Ungheria. Salvini con Viktor Orbán in visita alla barriera antimigranti
Forse a mancare sono state solo le pacche sulle spalle con l’amico Viktor Orbán, per il resto il film della propaganda sovranista visto ieri a Budapest contiene tutto il repertorio di retorica, frasi fatte e promesse che ci si può attendere da due leader in campagna elettorale. Matteo Salvini che appena sceso dall’aereo sale sorridendo su un elicottero e si dirige verso il confine tra Ungheria e Serbia, proprio dove il premier magiaro quattro anni fa, quando la guerra civile siriana provocò la fuga di centinaia di migliaia di profughi, fece costruire la prima barriera – lunga 175 chilometri e alta quattro metri – che ancora oggi l’Europa vive come una vergogna ma che Orbán considera come il muro che ha fermato «l’invasione» di migranti. E poi, sempre a favore di telecamere e obiettivi dei fotografi, ecco Salvini che con Orbán accanto scruta il confine con un binocolo. «Mi complimento per come in poco tempo, in modo rapido e incisivo, l’Ungheria abbia presidiato 600 chilometri di confini. L’Italia ha una posizione identica», commenta soddisfatto il ministro alla fine del sopralluogo.
Più che una visita, quella di Salvini in Ungheria è una scommessa su un futuro che è ormai dietro l’angolo. L’incontro tra due leader che in patria hanno il vento nelle vele ma in Europa sono messi all’angolo. Non è infatti degli avversari interni che i due devono preoccuparsi. I sondaggi danno il Carroccio sempre in crescita mentre non più tardi di una settimana fa – stando a quanto reso noto dal Fidesz, il partito di Orbán – un milione di ungheresi avrebbe aderito al programma anti-migranti del premier magiaro ideatore delle democrazia illiberale.

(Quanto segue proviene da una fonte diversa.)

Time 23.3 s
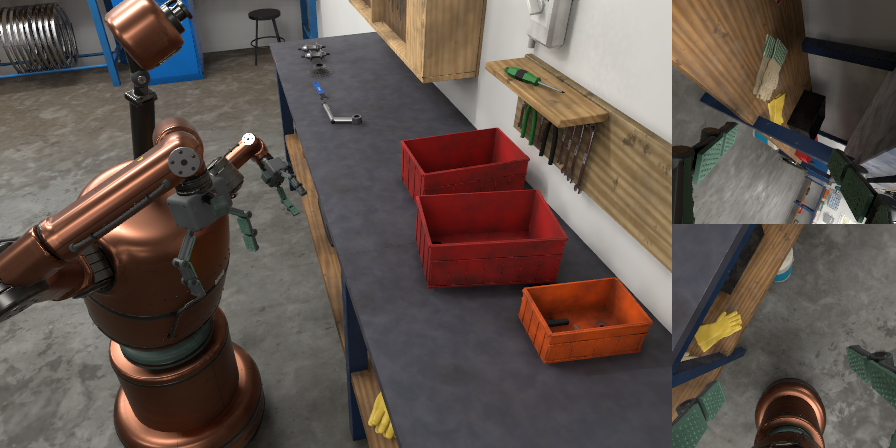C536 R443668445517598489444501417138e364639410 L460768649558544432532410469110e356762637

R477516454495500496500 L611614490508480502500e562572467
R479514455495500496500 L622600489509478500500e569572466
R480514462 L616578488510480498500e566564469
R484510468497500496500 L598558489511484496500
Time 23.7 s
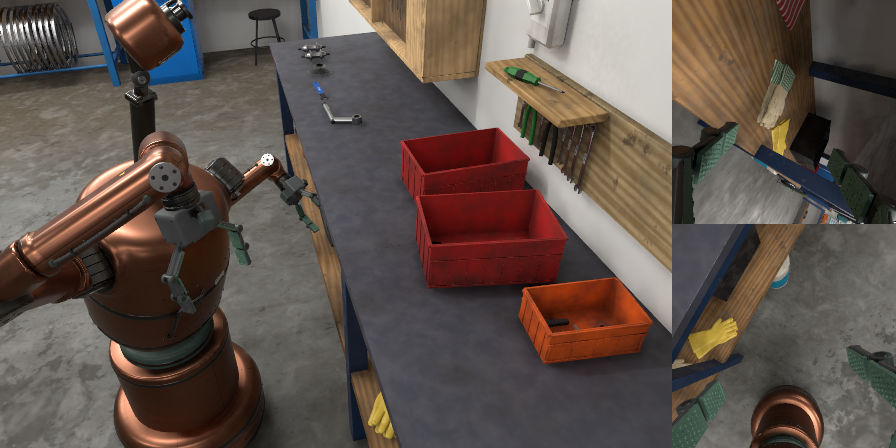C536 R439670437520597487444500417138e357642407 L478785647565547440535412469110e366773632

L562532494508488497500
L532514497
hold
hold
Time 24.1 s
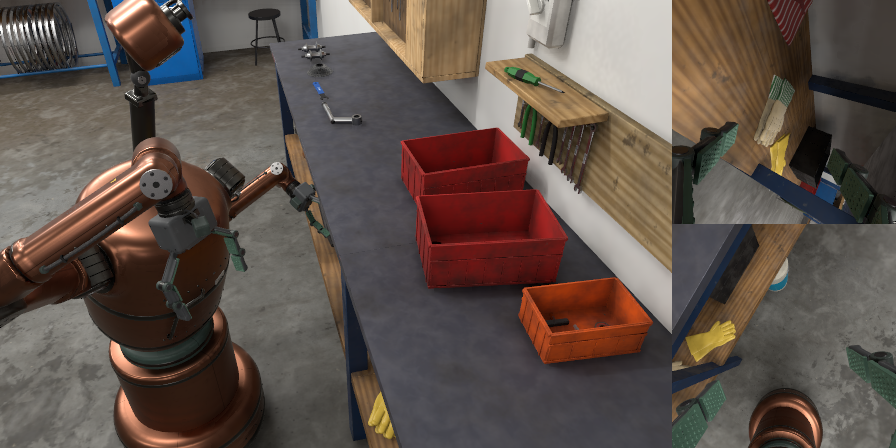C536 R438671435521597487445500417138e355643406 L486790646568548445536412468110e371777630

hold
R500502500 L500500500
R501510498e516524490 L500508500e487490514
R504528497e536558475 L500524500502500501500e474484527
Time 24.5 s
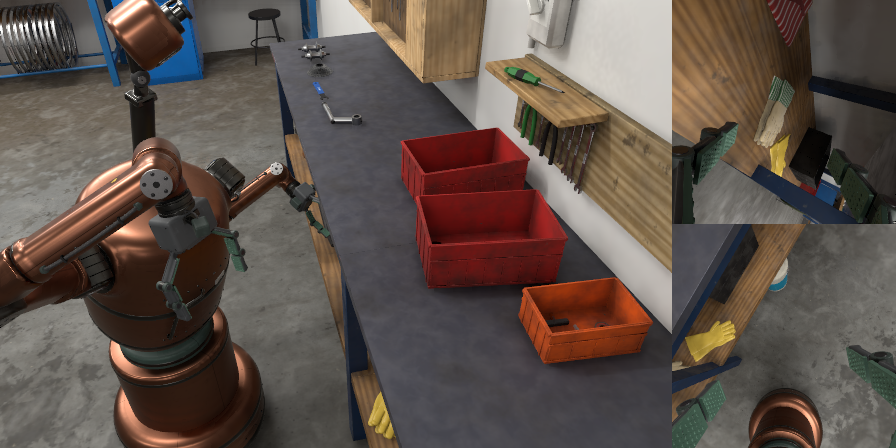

L’incognita vera per entrambi riguarda cosa accadrà il 26 maggio, quando si voterà per rinnovare l’europarlamento. E soprattutto che ruolo avrà il Ppe nel tentativo di costruire «un’Europa più a destra» di quella di oggi. «Confidiamo che la nuova Europa dal 27 maggio proteggerà le sue frontiere esterne, perché il problema non è redistribuire i migranti ma evitare che ne arrivino», spiega il ministro leghista.
Orbán approva, ma sebbene il Fidesz a Bruxelles sia sospeso da marzo, a lasciare il Ppe, come vorrebbe Salvini, non ci pensa neppure. Semmai se ne riparla dopo il voto, spiega il premier ungherese, i cui programmi prevedono al massimo un’alleanza con il gruppo che il leghista sta mettendo su insieme ad alcune altre forze nazionaliste europee. Per quanto riguarda il Ppe, la speranza di Orbán è di riuscire a condizionarne la politica: «Deve guardare a destra, ad esempio al partito del signor Salvini», afferma. « Dobbiamo cercare i nostri alleati tra chi è contro l’immigrazione, ma ora il Ppe è diviso e noi siamo in minoranza».
E’ un po’ come rivedere a Budapest le scene viste a Milano il 28 agosto scorso, quando fu Orbán a venire in Italia per incontrare Salvini e se ripartì senza aver concesso praticamente niente al leader del Carroccio. Insomma, colpire insieme va bene, purché si continui a marciare separati. Nel frattempo si va avanti con proposte già sentite e per ora archiviate, come quella di aprire fuori dai confini dell’Unione europea centri di identificazione dei migranti o la minaccia di rivedere gli accordi commerciali con i paesi extraeuropei che non agevolano il rimpatrio dei loro cittadini.
A sottolineare l’isolamento dei due leader nazionalisti ci sono i commenti all’incontro che arrivano dall’Europa. Annegret Kramp-Karrenbaur, leader della tedesca Cdu non usa giri di parole per avvertire Orbán che se dovesse entrare nell’alleanza creata da Salvini per lui «non sarà più possibile tornare nel Ppe». Insolitamente duro anche Jean Claude Juncker: «Gli entusiasti del nazionalismo stupido dovranno pagare un prezzo», dice il presidente della Commissione europea mentre Manfred Weber, candidato per i popolari a sostituire proprio Juncker alla guida della Commissione, smorza le speranza di Orbán di riuscire a condizionare le politiche del Ppe: «Orbán non ha più impatto sulle politiche del Ppe».
L’incontro di Budapest è anche l’occasione per un nuovo scontro all’interno della maggioranza gialloverde. Ad attaccare è direttamente Luigi Di Maio: «Non ha senso – dice il capo politico dei 5 Stelle – che viene qui in Italia come fa la Lega a dire combattiamo l’austerity e poi ti allei con forze come quella di Orbán che quando facevamo la guerra all’austerità chiamavano Juncker per chiedere più austerità per l’Italia»,.